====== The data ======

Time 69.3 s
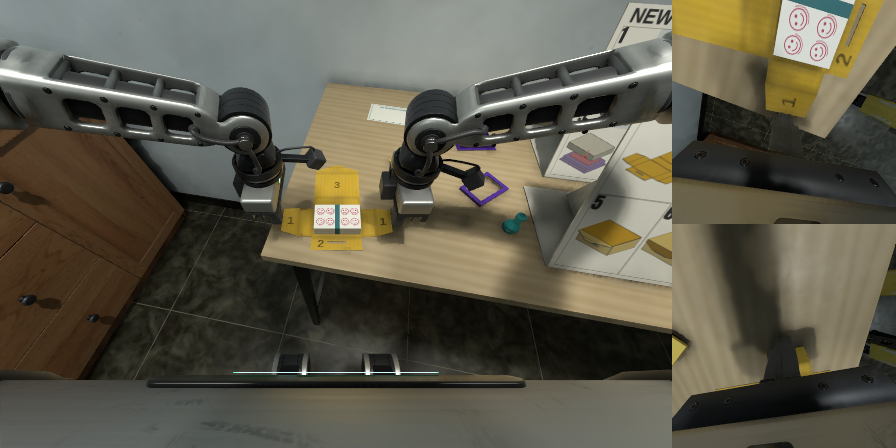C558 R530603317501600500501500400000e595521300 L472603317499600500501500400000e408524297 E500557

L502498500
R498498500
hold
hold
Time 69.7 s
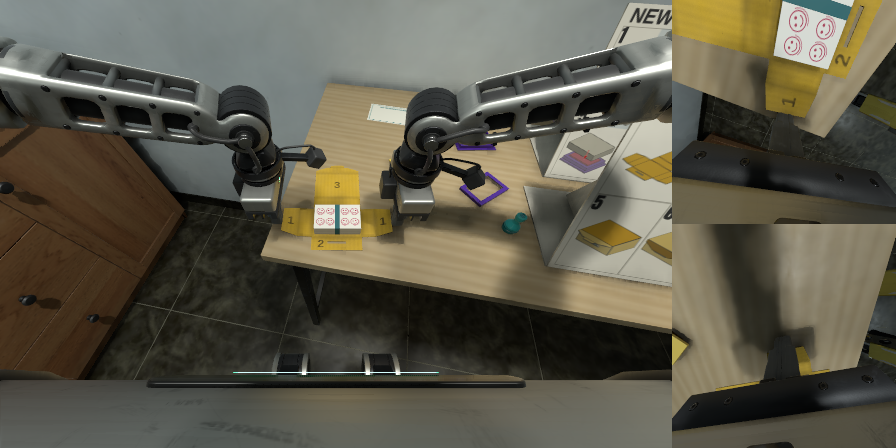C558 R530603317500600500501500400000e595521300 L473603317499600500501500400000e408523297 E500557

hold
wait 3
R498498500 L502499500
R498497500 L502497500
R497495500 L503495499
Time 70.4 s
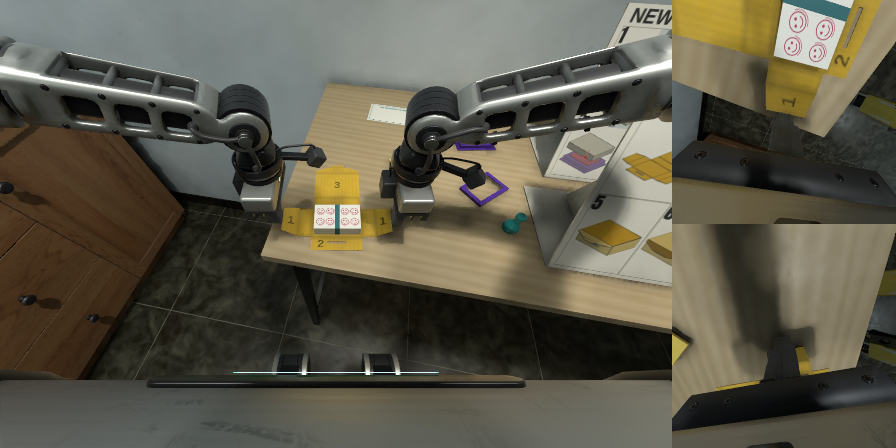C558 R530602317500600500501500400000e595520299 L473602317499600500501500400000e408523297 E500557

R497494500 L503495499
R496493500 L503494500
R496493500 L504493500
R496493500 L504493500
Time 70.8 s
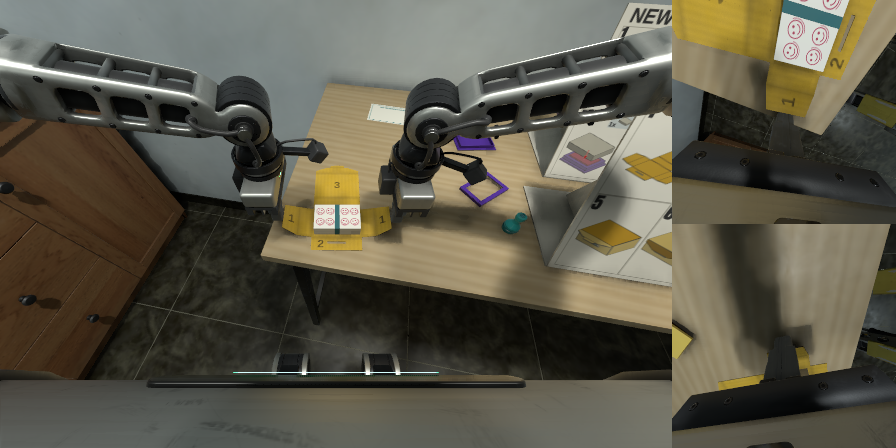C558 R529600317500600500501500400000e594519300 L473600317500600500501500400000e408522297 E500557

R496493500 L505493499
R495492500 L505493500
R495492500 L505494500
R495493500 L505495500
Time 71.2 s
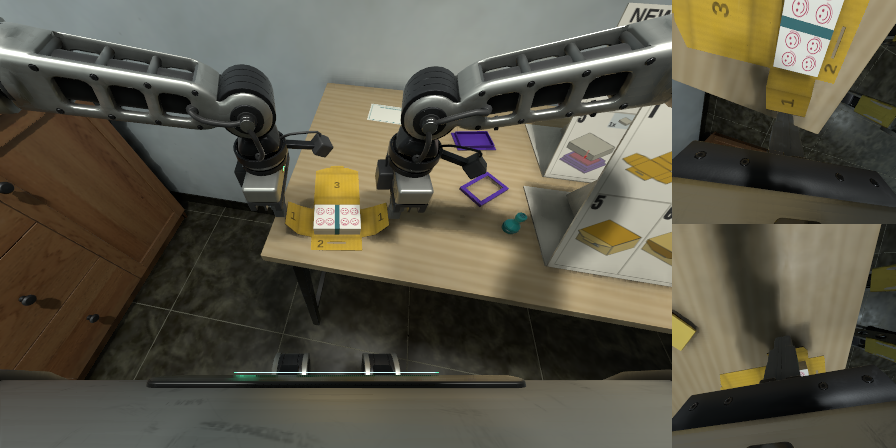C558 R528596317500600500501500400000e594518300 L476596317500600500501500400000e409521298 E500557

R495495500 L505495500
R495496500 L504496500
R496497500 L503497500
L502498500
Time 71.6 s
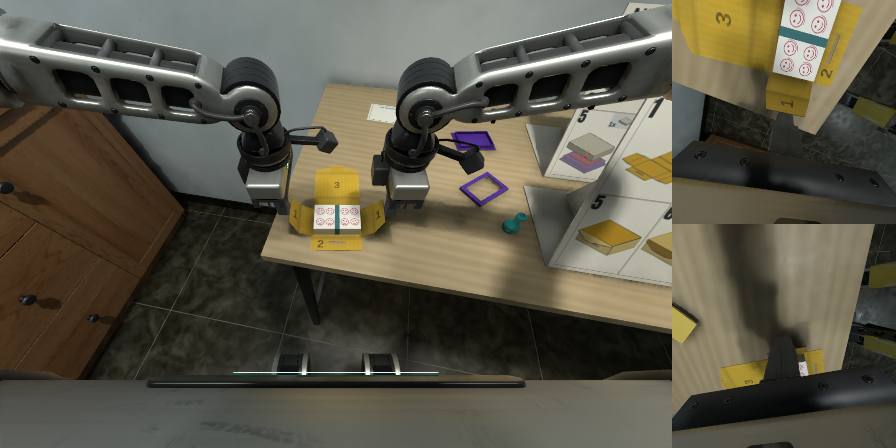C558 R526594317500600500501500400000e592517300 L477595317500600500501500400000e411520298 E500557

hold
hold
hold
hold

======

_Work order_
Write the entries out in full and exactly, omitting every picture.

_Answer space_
Time 69.3 s
C558 R530603317501600500501500400000e595521300 L472603317499600500501500400000e408524297 E500557

L502498500
R498498500
hold
hold
Time 69.7 s
C558 R530603317500600500501500400000e595521300 L473603317499600500501500400000e408523297 E500557

hold
wait 3
R498498500 L502499500
R498497500 L502497500
R497495500 L503495499
Time 70.4 s
C558 R530602317500600500501500400000e595520299 L473602317499600500501500400000e408523297 E500557

R497494500 L503495499
R496493500 L503494500
R496493500 L504493500
R496493500 L504493500
Time 70.8 s
C558 R529600317500600500501500400000e594519300 L473600317500600500501500400000e408522297 E500557

R496493500 L505493499
R495492500 L505493500
R495492500 L505494500
R495493500 L505495500
Time 71.2 s
C558 R528596317500600500501500400000e594518300 L476596317500600500501500400000e409521298 E500557

R495495500 L505495500
R495496500 L504496500
R496497500 L503497500
L502498500
Time 71.6 s
C558 R526594317500600500501500400000e592517300 L477595317500600500501500400000e411520298 E500557

hold
hold
hold
hold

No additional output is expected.